Squaretail wrote: ↑Thu Jan 27, 2022 11:25 am
photofly wrote: ↑Thu Jan 27, 2022 9:15 am
You're still stuck in the mentality that primary flight instruction is for pilots. This is not surprising, given that you are a pilot, and this is a forum for pilots. Do you think grade 1 teachers think it "sucks" that they have to teach the three times table to their whole class at once because the whole class is at the same phase?
Your comparison isn't accurate though. Teachers by and large don't do the same things repetitively. For example, while the teacher may be working on the times three table and probably reviewing it in successive classes, At most they may have to go through that lesson with 4 sets of kids a day if a teacher taught a specific subject, but tomorrow's lessons are going to be different. An appeal to instruction is seeing progress in students, but as an instructor, you may see no progress - you might not see your students for a length of time - the more accurate equivalent would be if school teachers had to repeat the same classes, with different students every time on a more frequent basis. In some ways line instructing is more akin to assembly line work. If we are going to keep up with the comparison between teachers and instructors though, there are some critical differences. How would most grade school teachers feel if at the end of each class they then had to sell the kids on returning for the next class? How would many feel if three quarters of each class of kids randomly quit?

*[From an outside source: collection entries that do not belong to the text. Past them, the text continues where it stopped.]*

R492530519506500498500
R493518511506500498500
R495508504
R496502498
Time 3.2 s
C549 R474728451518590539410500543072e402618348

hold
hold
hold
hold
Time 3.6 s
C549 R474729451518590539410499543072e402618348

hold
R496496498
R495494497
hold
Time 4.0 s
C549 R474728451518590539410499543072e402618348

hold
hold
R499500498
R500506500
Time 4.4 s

You raise a lot of valid downsides, but like some of those in your previous post, those are to do with individual environments. There's no law of flight instruction that requires you to need to "sell" the next lesson. There's no law of flight instruction that says any students have to quit, randomly or otherwise.
Your teaching environment meant you had to spend time doing customer service, pumping fuel, and answering the phone. If your teaching environment means you don't get to see students progress - that's 100% your FTU's fault. It's not
inevitable in the endeavour of teaching people to fly. It sounds like you taught in a shitty environment. I'm sorry about that - but don't generalize from it. Treat it instead as impetus to change your environment to get rid of the things you don't like.

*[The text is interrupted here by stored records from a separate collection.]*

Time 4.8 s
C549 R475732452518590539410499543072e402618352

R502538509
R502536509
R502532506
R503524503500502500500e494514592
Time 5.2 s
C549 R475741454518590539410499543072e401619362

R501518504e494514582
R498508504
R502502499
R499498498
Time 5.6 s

Flight instruction isn't about flying. It's about teaching. It's a job for teachers who can fly. Not for pilots.
Well I can agree on that, the main problem being that the venn diagram for those two pools of talent is small. I would argue its for both. I mean you don't have to be a novelist to be an English teacher, but it makes a difference if you are also knowledgeable in and have a love of the subject matter. I mean we've all probably remember a day when the Gym teacher subbed in. I don't recall it being terribly productive.

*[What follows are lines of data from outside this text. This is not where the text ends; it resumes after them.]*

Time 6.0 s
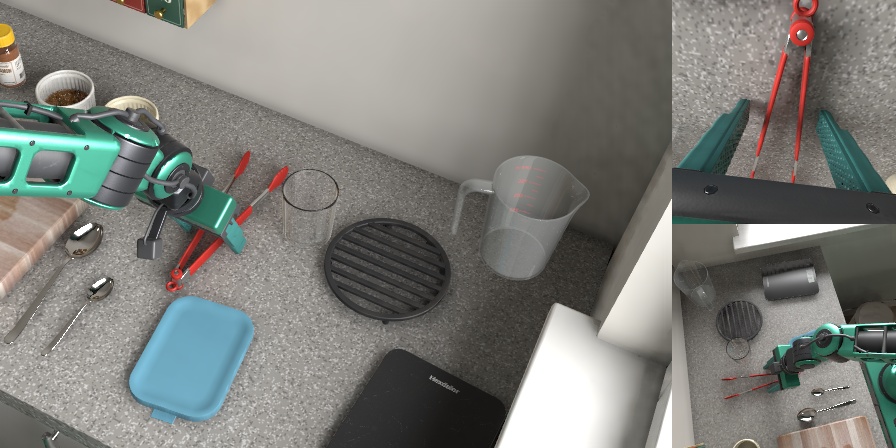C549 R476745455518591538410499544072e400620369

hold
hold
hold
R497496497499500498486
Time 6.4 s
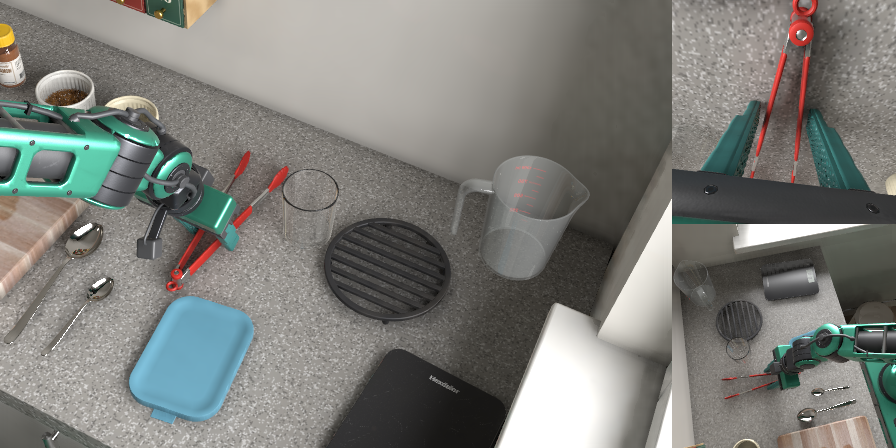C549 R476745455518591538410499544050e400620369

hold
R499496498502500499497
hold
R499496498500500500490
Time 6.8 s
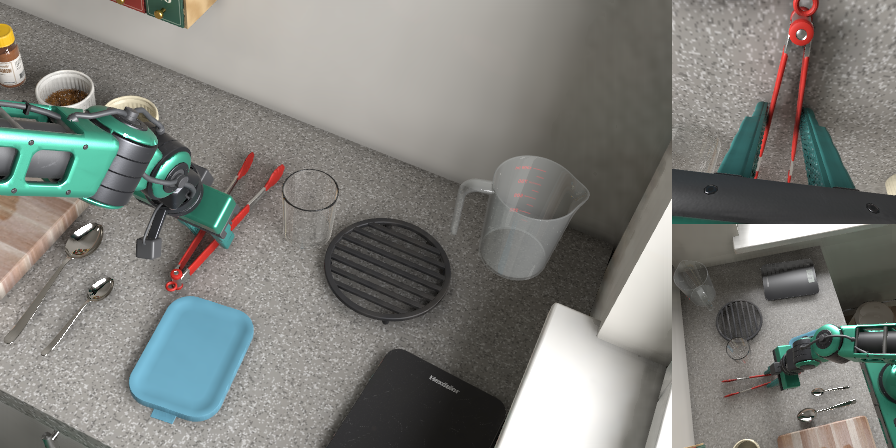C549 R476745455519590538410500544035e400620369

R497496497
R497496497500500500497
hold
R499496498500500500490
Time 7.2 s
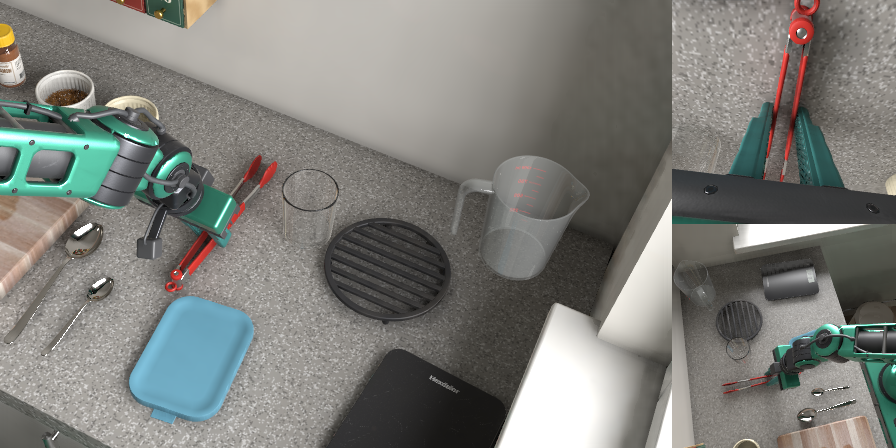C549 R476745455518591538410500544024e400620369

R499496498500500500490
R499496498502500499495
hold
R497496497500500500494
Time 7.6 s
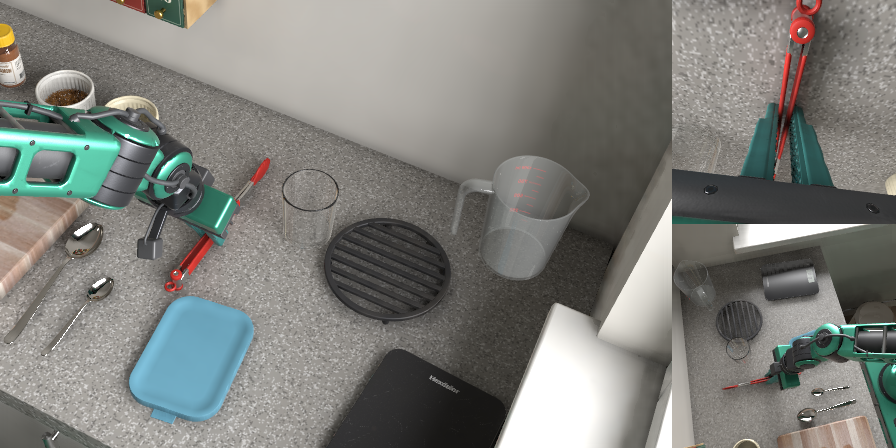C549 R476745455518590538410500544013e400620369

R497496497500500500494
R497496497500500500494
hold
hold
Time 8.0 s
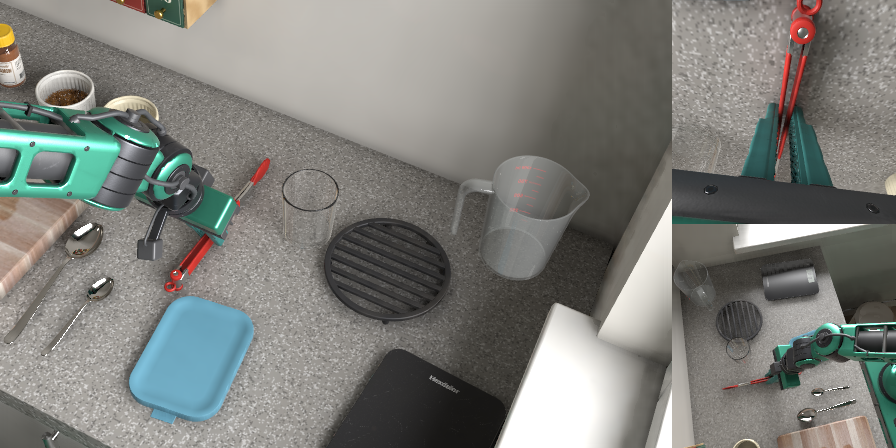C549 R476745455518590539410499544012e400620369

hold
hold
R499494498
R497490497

Let's share a little secret, shall we? Flying a 172 isn't difficult. When taught right people can do it tolerably well with 50 hours of training, and can charge the public for it at 200 hours. The pool of talent of people who could fly a 172, if they wanted to, is nearly unlimited. It's a lot easier than driving, and waaaay easier than riding a motorcycle well. That's why teaching it is like grade 1, rather than college level English Lit. Everyone knows - or could know - the subject matter for teaching basic flying.
Some people would find it difficult to review the three times table for the seventh time in a week. No criticism is due to them - but they shouldn't teach grade 1. Some people would find it challenging to fly the circuit for the seventh time in a week, and I respect that, but they shouldn't be teaching ab-initio flying. In both cases it's an indication you're in it for the subject matter, not the teaching, and therefore in the wrong job.
Here's something Richard Feynman said about teaching. I submit it applies to flying circuits in a 172, just as much as it does to teaching elementary quantum theory:
If you're teaching a class, you can think about the elementary things that you know very well. These things are kind of fun and delightful. It doesn't do any harm to think them over again. Is there a better way to present them? The elementary things are easy to think about; if you can't think of a new thought, no harm done; what you thought about it before is good enough for the class. If you do think of something new, you're rather pleased that you have a new way of looking at it.
The questions of the students are often the source of new research. They often ask profound questions that I've thought about at times and then given up on, so to speak, for a while. It wouldn't do me any harm to think about them again and see if I can go any further now. The students may not be able to see the thing I want to answer, or the subtleties I want to think about, but they remind me of a problem by asking questions in the neighborhood of that problem. It's not so easy to remind yourself of these things.
DId you hear the one about the jurisprudence fetishist? He got off on a technicality.